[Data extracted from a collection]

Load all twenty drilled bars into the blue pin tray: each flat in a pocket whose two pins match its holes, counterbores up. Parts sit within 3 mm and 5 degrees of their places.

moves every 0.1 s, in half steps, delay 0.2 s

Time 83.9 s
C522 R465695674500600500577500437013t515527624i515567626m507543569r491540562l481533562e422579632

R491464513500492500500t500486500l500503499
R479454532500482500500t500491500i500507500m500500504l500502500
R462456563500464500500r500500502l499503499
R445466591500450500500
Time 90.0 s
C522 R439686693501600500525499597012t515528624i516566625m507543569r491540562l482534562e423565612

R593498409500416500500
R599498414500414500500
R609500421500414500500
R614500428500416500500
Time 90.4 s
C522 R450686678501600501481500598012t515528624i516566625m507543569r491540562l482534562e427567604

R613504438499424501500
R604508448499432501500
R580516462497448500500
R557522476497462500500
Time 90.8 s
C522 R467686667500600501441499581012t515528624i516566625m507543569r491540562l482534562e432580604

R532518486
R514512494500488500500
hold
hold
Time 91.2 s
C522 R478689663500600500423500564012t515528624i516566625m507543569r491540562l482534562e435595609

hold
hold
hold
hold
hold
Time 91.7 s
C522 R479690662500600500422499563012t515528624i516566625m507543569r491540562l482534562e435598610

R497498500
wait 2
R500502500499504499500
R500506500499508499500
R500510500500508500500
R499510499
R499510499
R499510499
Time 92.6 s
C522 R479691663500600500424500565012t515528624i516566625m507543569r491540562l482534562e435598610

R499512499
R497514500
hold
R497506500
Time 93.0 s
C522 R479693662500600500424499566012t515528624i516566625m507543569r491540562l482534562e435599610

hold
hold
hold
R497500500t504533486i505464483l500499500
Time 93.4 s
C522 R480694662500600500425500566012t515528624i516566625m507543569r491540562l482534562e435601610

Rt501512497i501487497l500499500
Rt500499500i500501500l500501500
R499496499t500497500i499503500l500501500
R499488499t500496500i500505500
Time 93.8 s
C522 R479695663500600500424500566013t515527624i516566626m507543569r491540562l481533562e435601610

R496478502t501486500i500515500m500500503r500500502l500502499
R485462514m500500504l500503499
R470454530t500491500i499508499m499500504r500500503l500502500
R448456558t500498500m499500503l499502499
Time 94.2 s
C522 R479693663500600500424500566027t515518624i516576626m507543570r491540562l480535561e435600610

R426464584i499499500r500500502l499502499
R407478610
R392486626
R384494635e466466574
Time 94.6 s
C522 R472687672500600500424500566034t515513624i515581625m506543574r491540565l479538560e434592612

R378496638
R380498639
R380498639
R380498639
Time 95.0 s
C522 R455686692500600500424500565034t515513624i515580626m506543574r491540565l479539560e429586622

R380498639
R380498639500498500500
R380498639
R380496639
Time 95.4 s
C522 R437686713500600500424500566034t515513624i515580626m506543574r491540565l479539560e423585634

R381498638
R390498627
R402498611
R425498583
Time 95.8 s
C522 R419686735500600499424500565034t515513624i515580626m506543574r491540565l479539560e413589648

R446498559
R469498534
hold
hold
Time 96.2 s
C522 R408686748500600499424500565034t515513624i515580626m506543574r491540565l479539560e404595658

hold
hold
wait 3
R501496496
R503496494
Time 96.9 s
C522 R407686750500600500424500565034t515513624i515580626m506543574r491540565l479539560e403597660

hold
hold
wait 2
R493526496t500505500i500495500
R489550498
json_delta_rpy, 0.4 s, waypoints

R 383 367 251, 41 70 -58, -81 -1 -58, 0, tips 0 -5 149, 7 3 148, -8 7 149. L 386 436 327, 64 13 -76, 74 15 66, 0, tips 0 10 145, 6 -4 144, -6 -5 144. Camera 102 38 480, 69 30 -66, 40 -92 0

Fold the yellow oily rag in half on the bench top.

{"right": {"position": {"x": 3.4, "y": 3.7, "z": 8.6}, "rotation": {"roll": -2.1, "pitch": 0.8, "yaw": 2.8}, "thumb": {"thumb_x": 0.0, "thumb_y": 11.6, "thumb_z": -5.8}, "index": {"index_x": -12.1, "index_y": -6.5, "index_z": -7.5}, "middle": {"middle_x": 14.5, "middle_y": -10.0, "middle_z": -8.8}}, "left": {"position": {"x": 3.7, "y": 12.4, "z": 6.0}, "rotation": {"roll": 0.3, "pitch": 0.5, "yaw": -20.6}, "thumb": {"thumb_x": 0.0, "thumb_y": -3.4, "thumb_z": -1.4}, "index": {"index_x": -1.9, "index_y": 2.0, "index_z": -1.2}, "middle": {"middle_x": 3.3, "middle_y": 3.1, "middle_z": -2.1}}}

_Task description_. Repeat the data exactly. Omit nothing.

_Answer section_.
Load all twenty drilled bars into the blue pin tray: each flat in a pocket whose two pins match its holes, counterbores up. Parts sit within 3 mm and 5 degrees of their places.

moves every 0.1 s, in half steps, delay 0.2 s

Time 83.9 s
C522 R465695674500600500577500437013t515527624i515567626m507543569r491540562l481533562e422579632

R491464513500492500500t500486500l500503499
R479454532500482500500t500491500i500507500m500500504l500502500
R462456563500464500500r500500502l499503499
R445466591500450500500
Time 90.0 s
C522 R439686693501600500525499597012t515528624i516566625m507543569r491540562l482534562e423565612

R593498409500416500500
R599498414500414500500
R609500421500414500500
R614500428500416500500
Time 90.4 s
C522 R450686678501600501481500598012t515528624i516566625m507543569r491540562l482534562e427567604

R613504438499424501500
R604508448499432501500
R580516462497448500500
R557522476497462500500
Time 90.8 s
C522 R467686667500600501441499581012t515528624i516566625m507543569r491540562l482534562e432580604

R532518486
R514512494500488500500
hold
hold
Time 91.2 s
C522 R478689663500600500423500564012t515528624i516566625m507543569r491540562l482534562e435595609

hold
hold
hold
hold
hold
Time 91.7 s
C522 R479690662500600500422499563012t515528624i516566625m507543569r491540562l482534562e435598610

R497498500
wait 2
R500502500499504499500
R500506500499508499500
R500510500500508500500
R499510499
R499510499
R499510499
Time 92.6 s
C522 R479691663500600500424500565012t515528624i516566625m507543569r491540562l482534562e435598610

R499512499
R497514500
hold
R497506500
Time 93.0 s
C522 R479693662500600500424499566012t515528624i516566625m507543569r491540562l482534562e435599610

hold
hold
hold
R497500500t504533486i505464483l500499500
Time 93.4 s
C522 R480694662500600500425500566012t515528624i516566625m507543569r491540562l482534562e435601610

Rt501512497i501487497l500499500
Rt500499500i500501500l500501500
R499496499t500497500i499503500l500501500
R499488499t500496500i500505500
Time 93.8 s
C522 R479695663500600500424500566013t515527624i516566626m507543569r491540562l481533562e435601610

R496478502t501486500i500515500m500500503r500500502l500502499
R485462514m500500504l500503499
R470454530t500491500i499508499m499500504r500500503l500502500
R448456558t500498500m499500503l499502499
Time 94.2 s
C522 R479693663500600500424500566027t515518624i516576626m507543570r491540562l480535561e435600610

R426464584i499499500r500500502l499502499
R407478610
R392486626
R384494635e466466574
Time 94.6 s
C522 R472687672500600500424500566034t515513624i515581625m506543574r491540565l479538560e434592612

R378496638
R380498639
R380498639
R380498639
Time 95.0 s
C522 R455686692500600500424500565034t515513624i515580626m506543574r491540565l479539560e429586622

R380498639
R380498639500498500500
R380498639
R380496639
Time 95.4 s
C522 R437686713500600500424500566034t515513624i515580626m506543574r491540565l479539560e423585634

R381498638
R390498627
R402498611
R425498583
Time 95.8 s
C522 R419686735500600499424500565034t515513624i515580626m506543574r491540565l479539560e413589648

R446498559
R469498534
hold
hold
Time 96.2 s
C522 R408686748500600499424500565034t515513624i515580626m506543574r491540565l479539560e404595658

hold
hold
wait 3
R501496496
R503496494
Time 96.9 s
C522 R407686750500600500424500565034t515513624i515580626m506543574r491540565l479539560e403597660

hold
hold
wait 2
R493526496t500505500i500495500
R489550498
json_delta_rpy, 0.4 s, waypoints

R 383 367 251, 41 70 -58, -81 -1 -58, 0, tips 0 -5 149, 7 3 148, -8 7 149. L 386 436 327, 64 13 -76, 74 15 66, 0, tips 0 10 145, 6 -4 144, -6 -5 144. Camera 102 38 480, 69 30 -66, 40 -92 0

Fold the yellow oily rag in half on the bench top.

{"right": {"position": {"x": 3.4, "y": 3.7, "z": 8.6}, "rotation": {"roll": -2.1, "pitch": 0.8, "yaw": 2.8}, "thumb": {"thumb_x": 0.0, "thumb_y": 11.6, "thumb_z": -5.8}, "index": {"index_x": -12.1, "index_y": -6.5, "index_z": -7.5}, "middle": {"middle_x": 14.5, "middle_y": -10.0, "middle_z": -8.8}}, "left": {"position": {"x": 3.7, "y": 12.4, "z": 6.0}, "rotation": {"roll": 0.3, "pitch": 0.5, "yaw": -20.6}, "thumb": {"thumb_x": 0.0, "thumb_y": -3.4, "thumb_z": -1.4}, "index": {"index_x": -1.9, "index_y": 2.0, "index_z": -1.2}, "middle": {"middle_x": 3.3, "middle_y": 3.1, "middle_z": -2.1}}}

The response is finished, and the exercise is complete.